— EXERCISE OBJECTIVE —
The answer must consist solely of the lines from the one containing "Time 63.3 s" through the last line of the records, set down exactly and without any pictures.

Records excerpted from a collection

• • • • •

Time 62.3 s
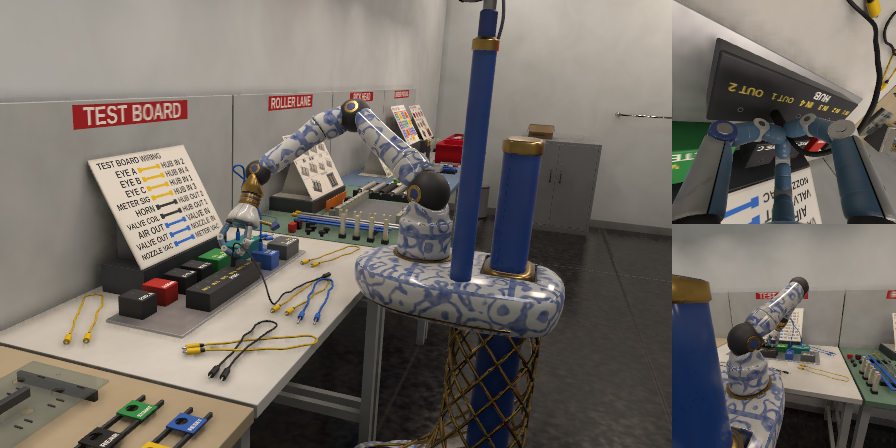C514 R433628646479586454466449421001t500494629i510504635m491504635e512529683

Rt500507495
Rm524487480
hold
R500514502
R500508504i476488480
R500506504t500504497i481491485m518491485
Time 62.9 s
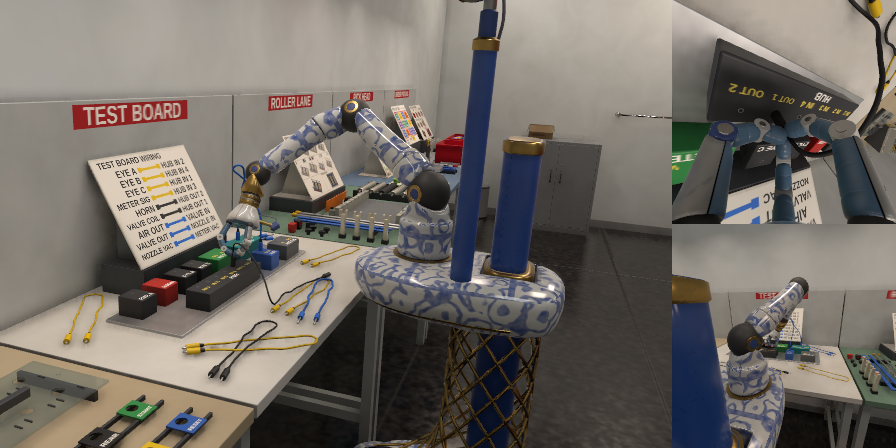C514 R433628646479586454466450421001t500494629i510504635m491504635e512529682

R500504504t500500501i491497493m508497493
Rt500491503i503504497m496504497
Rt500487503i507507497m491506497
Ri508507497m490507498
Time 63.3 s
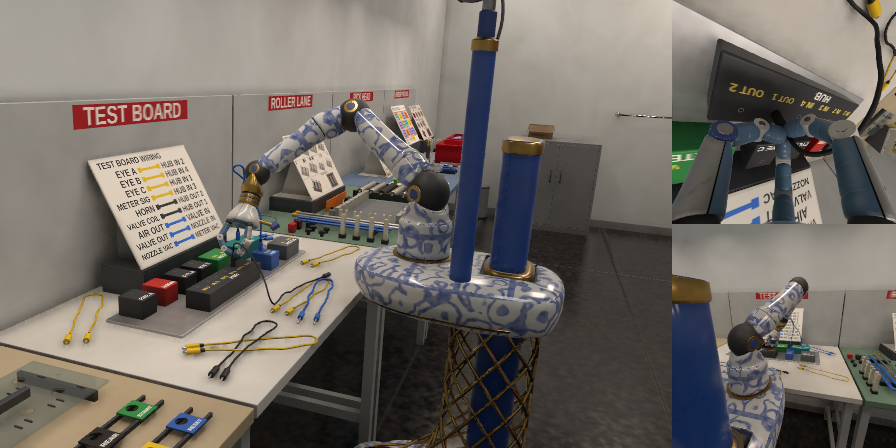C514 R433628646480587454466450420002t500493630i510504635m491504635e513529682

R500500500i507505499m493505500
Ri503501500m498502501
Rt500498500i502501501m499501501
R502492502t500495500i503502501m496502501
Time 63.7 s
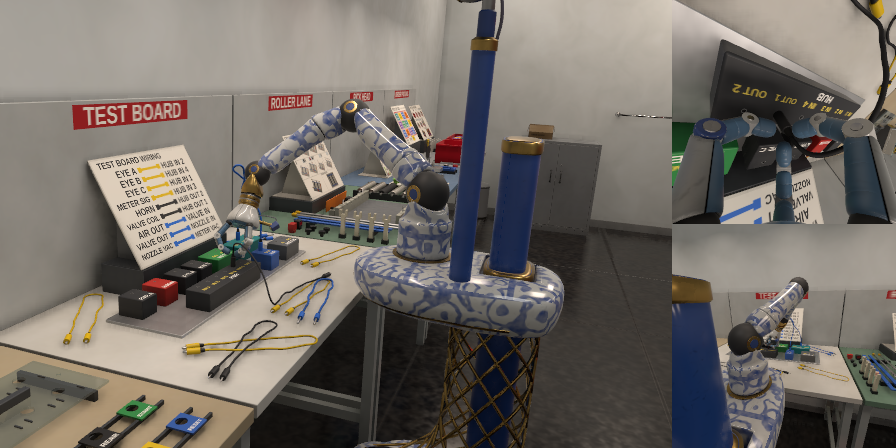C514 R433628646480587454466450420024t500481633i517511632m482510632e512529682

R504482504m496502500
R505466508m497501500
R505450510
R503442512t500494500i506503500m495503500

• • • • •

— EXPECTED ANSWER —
Time 63.3 s
C514 R433628646480587454466450420002t500493630i510504635m491504635e513529682

R500500500i507505499m493505500
Ri503501500m498502501
Rt500498500i502501501m499501501
R502492502t500495500i503502501m496502501
Time 63.7 s
C514 R433628646480587454466450420024t500481633i517511632m482510632e512529682

R504482504m496502500
R505466508m497501500
R505450510
R503442512t500494500i506503500m495503500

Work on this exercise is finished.